SCHIP CHANGES REQUIRED TO ELIMINATE DISPARITIES AND IMPROVE ACCESS

            SCHIP has generally been very successful in expanding health care coverage to millions of previously uninsured children, and states that simply expanded their Medicaid programs to cover these additional children offer comprehensive mental health services.  However, states have the option to establish stand-alone SCHIP plans that are separate from their Medicaid programs and modeled after private insurance benchmark plans.  Unfortunately, many states have adopted into these separate SCHIP plans private-insurance style limits on mental health services that would not be permissible in Medicaid, including caps on inpatient and outpatient care.

A study of SCHIP managed care plans found wide variations in the scope and limits of mental health treatment, with many states limiting outpatient services to 20 visits and inpatient days to 30 or less.
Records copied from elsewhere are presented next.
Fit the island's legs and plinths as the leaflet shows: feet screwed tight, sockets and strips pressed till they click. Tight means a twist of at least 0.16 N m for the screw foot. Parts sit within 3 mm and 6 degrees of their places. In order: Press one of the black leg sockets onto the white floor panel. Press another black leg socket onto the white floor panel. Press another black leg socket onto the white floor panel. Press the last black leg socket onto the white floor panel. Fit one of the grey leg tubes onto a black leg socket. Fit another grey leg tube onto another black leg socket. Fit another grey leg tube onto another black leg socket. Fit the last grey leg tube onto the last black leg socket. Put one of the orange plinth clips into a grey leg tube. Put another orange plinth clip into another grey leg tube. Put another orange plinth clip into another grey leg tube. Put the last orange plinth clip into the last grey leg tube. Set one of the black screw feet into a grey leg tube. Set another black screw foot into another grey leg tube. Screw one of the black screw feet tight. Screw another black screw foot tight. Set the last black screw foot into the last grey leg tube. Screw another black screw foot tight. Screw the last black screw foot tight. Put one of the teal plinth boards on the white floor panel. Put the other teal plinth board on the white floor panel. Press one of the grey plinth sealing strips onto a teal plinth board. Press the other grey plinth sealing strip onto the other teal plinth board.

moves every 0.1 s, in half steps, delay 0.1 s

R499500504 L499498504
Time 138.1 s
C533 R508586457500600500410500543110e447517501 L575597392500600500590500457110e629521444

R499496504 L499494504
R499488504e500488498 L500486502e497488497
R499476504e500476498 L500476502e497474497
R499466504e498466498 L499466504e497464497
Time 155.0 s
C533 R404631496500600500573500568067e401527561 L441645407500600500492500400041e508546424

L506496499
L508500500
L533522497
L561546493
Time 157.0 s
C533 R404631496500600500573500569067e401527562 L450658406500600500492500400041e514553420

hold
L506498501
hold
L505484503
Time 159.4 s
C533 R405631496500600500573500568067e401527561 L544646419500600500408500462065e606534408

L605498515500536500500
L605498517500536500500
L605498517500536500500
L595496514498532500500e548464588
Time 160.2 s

These limits are not based on the medical needs of beneficiaries or best practice guidelines and result in coverage that is wholly inadequate for children with mental disorders.  Another study found that children with complex mental health needs would have access to full coverage of needed services in only approximately 40 percent of states due to limited benefits in SCHIP plans.

            Mental health services are key components of the range of services children need for healthy development, and children enrolled in separate SCHIP plans deserve comprehensive coverage for their mental health needs For these children to have access to appropriate range of services, the law must be amended to ensure that all SCHIP plans provide mental health coverage that is equivalent to the coverage provided for general health care.

On February 28, 2007, over 40 national organizations representing children in the child welfare and mental health system sent a letter urging you to use this critical opportunity afforded by the SCHIP reauthorization process to prohibit disparate limits on mental health care for children in separate SCHIP plans.

Furthermore, language in the SCHIP statute even allows states to provide significantly less mental health coverage in their separate SCHIP plans than is covered in the benchmark plan they select.  The law allows states that opt to create a separate plan to reduce the actuarial value of the mental health benefit by 25 percent—that is, the mental health benefit in SCHIP need only be actuarially equivalent to 75% of the benefit in the benchmark plan itself.  This statutory provision authorizes states to establish SCHIP benefit packages that are totally inadequate for treating the great majority of childhood mental disorders.

            This provision allowing the reduction of mental health benefits to 75 percent of the mental health benefits in the benchmark plans must be eliminated, and we commend Chairman Dingell for including a provision to do just that in his bill entitled the Children’s Health First Act.

CONCLUSION

            I conclusion, it is clear that many parents face tremendous barriers to accessing adequate mental health services for their children.  Both the President’s Commission on Mental Health and the Surgeon General have declared children’s mental health coverage to be in crisis.  It is unthinkable that a child with asthma would enter the child welfare system solely to access treatment.  But, for children with mental health needs, this is precisely what does happen across the country.

            I urge you to take advantage of all legislative opportunities to improve access to mental health services and supports for children.  Proposals before the Committee to remedy the failings of the private and public sector serving children with mental health needs must be seized to offer these children a fair chance at overcoming the extra challenges they face. 

            I thank you for holding this vital hearing and would be happy to answer any questions you might have.